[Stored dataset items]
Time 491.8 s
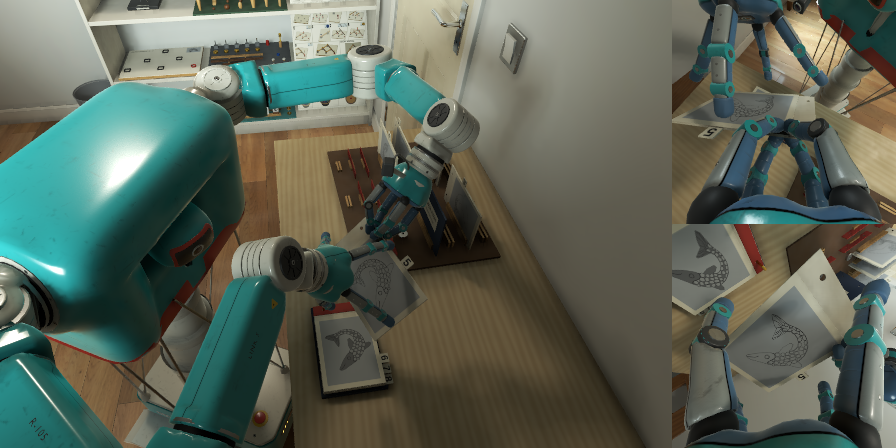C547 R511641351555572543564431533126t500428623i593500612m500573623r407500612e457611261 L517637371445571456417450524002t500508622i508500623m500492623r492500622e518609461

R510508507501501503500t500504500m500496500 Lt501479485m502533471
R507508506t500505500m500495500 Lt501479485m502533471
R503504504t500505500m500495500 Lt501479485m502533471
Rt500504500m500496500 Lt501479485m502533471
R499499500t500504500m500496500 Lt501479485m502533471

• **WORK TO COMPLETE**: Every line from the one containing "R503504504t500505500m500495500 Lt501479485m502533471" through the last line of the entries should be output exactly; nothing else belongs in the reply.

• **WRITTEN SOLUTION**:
R503504504t500505500m500495500 Lt501479485m502533471
Rt500504500m500496500 Lt501479485m502533471
R499499500t500504500m500496500 Lt501479485m502533471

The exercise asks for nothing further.